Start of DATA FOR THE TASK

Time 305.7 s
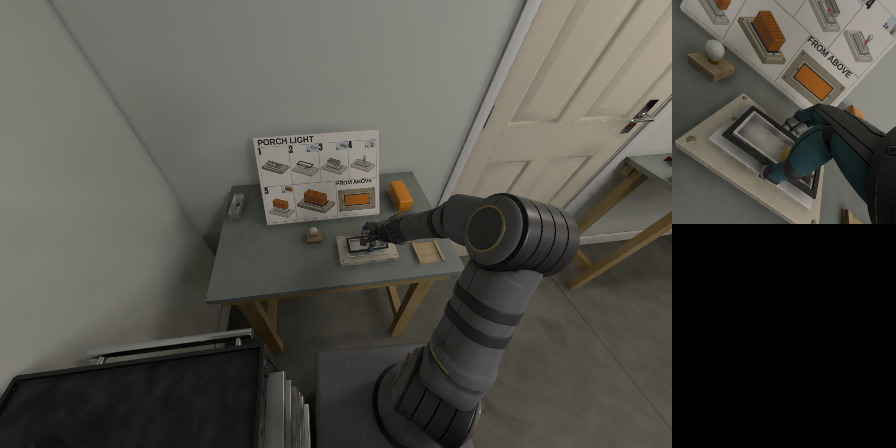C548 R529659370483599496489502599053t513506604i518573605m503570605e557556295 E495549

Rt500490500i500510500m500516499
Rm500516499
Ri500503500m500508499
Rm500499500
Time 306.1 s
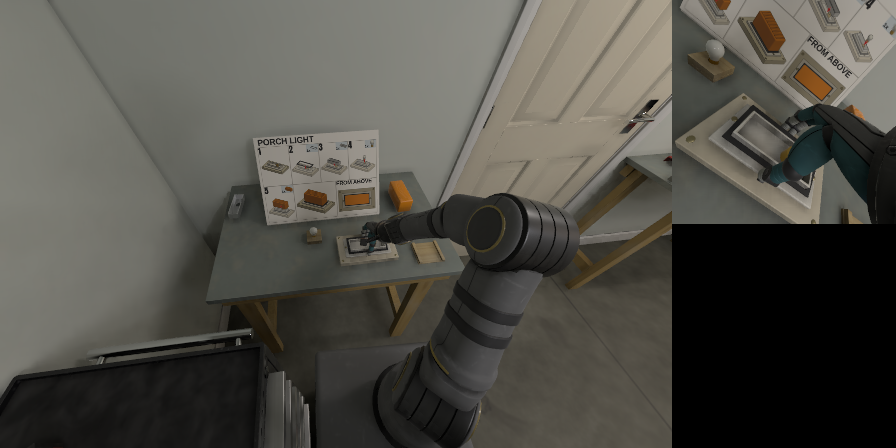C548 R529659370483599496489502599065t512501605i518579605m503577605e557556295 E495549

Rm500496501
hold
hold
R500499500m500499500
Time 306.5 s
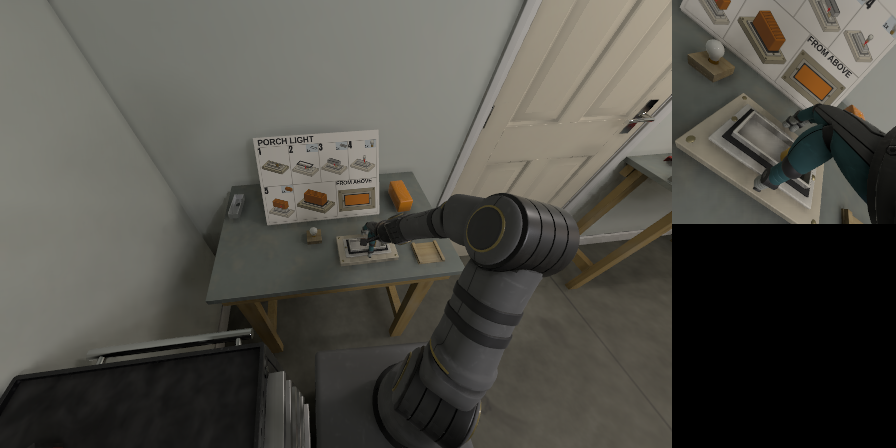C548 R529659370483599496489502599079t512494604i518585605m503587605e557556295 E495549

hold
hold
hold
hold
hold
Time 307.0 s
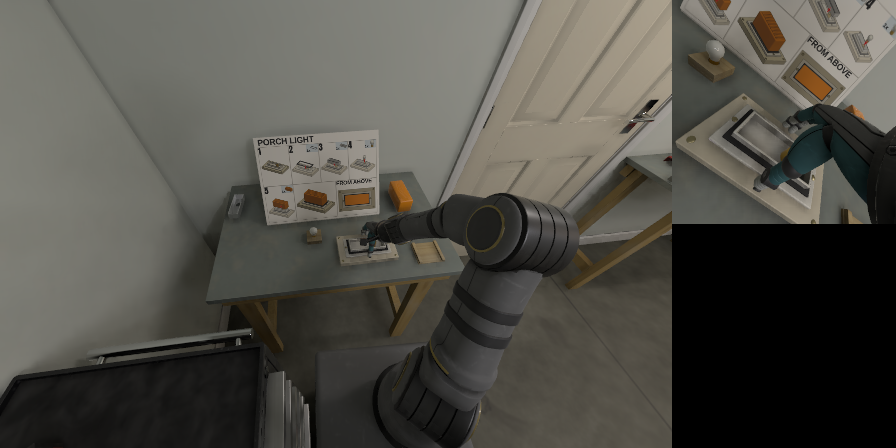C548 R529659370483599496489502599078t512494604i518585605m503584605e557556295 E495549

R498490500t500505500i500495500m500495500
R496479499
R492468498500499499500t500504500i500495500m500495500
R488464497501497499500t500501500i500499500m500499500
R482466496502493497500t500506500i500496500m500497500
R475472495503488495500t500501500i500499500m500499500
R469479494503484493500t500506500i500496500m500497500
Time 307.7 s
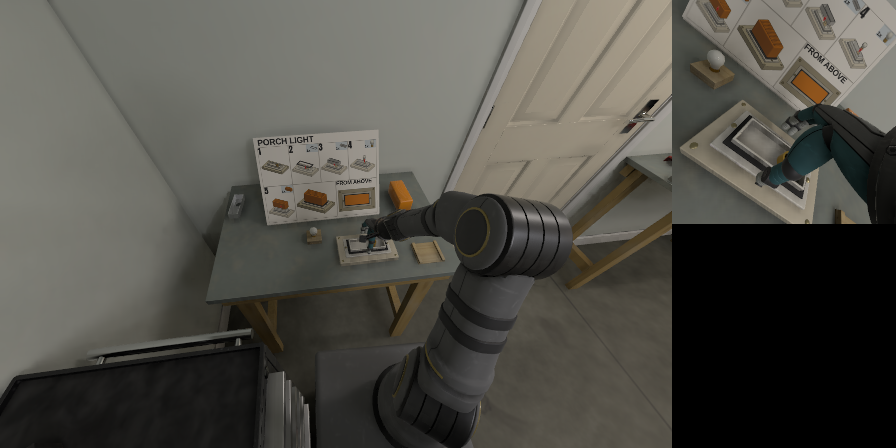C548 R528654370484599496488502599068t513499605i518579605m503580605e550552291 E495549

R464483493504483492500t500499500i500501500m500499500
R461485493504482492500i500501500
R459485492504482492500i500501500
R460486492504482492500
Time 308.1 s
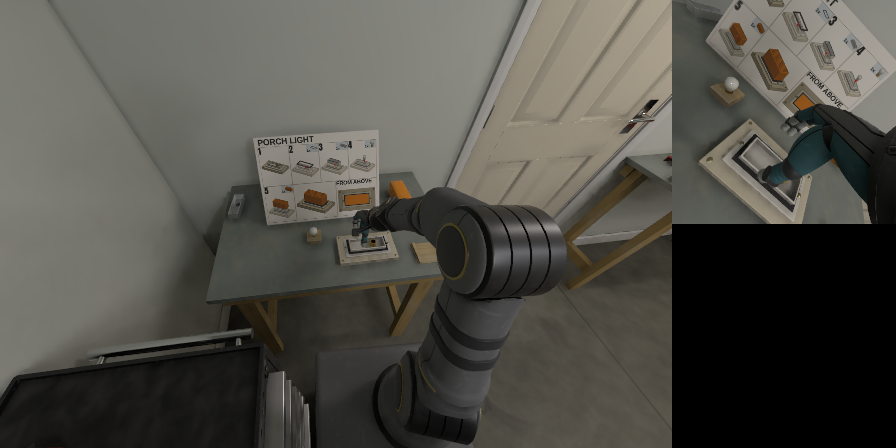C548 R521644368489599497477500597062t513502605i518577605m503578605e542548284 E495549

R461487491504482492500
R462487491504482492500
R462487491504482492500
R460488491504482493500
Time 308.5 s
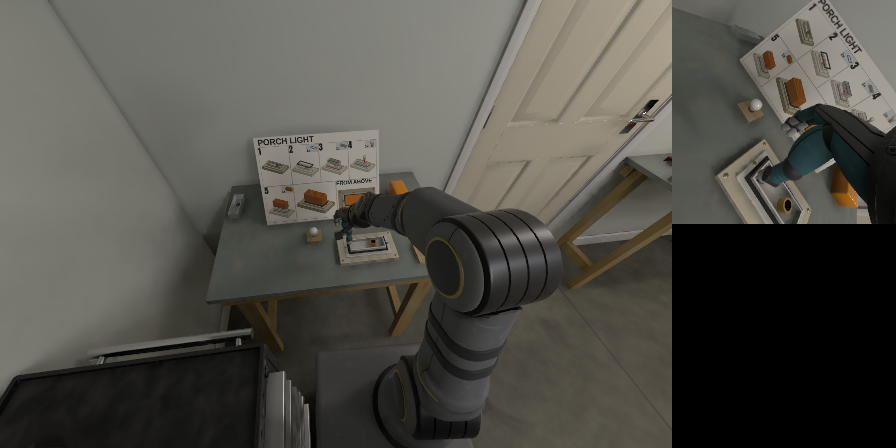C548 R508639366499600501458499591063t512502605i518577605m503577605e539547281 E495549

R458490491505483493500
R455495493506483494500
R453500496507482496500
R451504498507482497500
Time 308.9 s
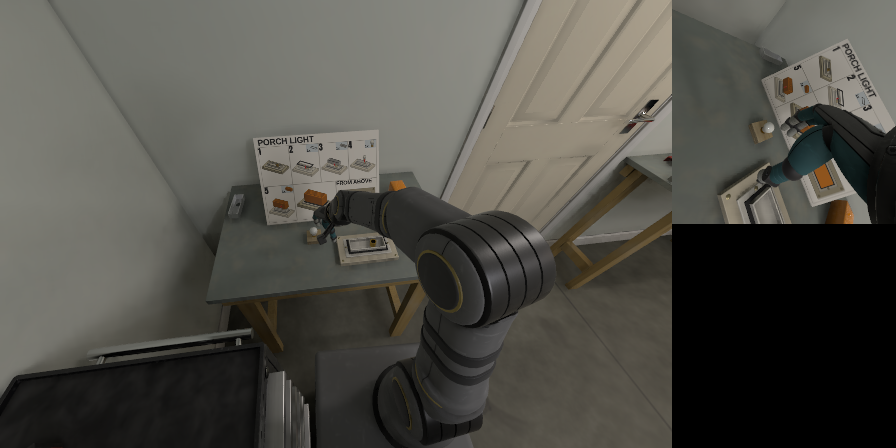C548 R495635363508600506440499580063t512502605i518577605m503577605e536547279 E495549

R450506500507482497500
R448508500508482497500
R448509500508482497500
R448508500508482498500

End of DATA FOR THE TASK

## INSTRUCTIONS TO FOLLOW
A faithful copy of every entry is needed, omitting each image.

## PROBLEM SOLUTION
Time 305.7 s
C548 R529659370483599496489502599053t513506604i518573605m503570605e557556295 E495549

Rt500490500i500510500m500516499
Rm500516499
Ri500503500m500508499
Rm500499500
Time 306.1 s
C548 R529659370483599496489502599065t512501605i518579605m503577605e557556295 E495549

Rm500496501
hold
hold
R500499500m500499500
Time 306.5 s
C548 R529659370483599496489502599079t512494604i518585605m503587605e557556295 E495549

hold
hold
hold
hold
hold
Time 307.0 s
C548 R529659370483599496489502599078t512494604i518585605m503584605e557556295 E495549

R498490500t500505500i500495500m500495500
R496479499
R492468498500499499500t500504500i500495500m500495500
R488464497501497499500t500501500i500499500m500499500
R482466496502493497500t500506500i500496500m500497500
R475472495503488495500t500501500i500499500m500499500
R469479494503484493500t500506500i500496500m500497500
Time 307.7 s
C548 R528654370484599496488502599068t513499605i518579605m503580605e550552291 E495549

R464483493504483492500t500499500i500501500m500499500
R461485493504482492500i500501500
R459485492504482492500i500501500
R460486492504482492500
Time 308.1 s
C548 R521644368489599497477500597062t513502605i518577605m503578605e542548284 E495549

R461487491504482492500
R462487491504482492500
R462487491504482492500
R460488491504482493500
Time 308.5 s
C548 R508639366499600501458499591063t512502605i518577605m503577605e539547281 E495549

R458490491505483493500
R455495493506483494500
R453500496507482496500
R451504498507482497500
Time 308.9 s
C548 R495635363508600506440499580063t512502605i518577605m503577605e536547279 E495549

R450506500507482497500
R448508500508482497500
R448509500508482497500
R448508500508482498500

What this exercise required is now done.